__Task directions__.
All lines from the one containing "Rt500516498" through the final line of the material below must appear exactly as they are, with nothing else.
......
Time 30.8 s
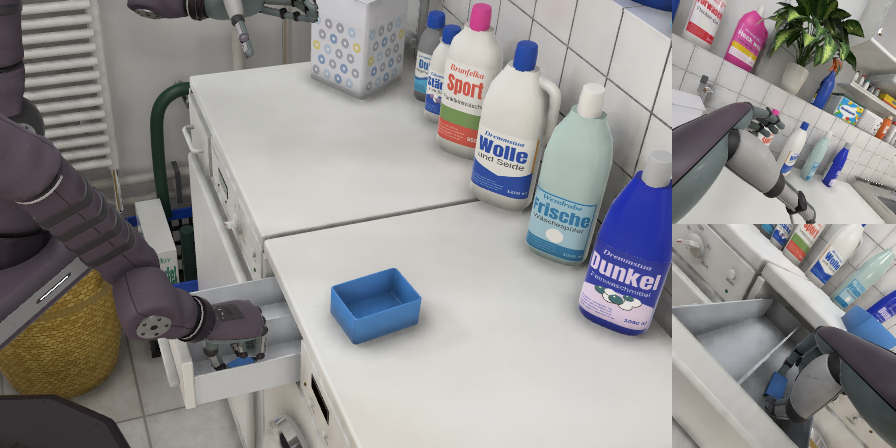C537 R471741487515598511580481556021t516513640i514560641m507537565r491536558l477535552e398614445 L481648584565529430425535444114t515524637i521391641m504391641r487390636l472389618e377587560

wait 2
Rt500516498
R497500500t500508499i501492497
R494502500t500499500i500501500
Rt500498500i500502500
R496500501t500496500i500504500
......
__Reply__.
Rt500516498
R497500500t500508499i501492497
R494502500t500499500i500501500
Rt500498500i500502500
R496500501t500496500i500504500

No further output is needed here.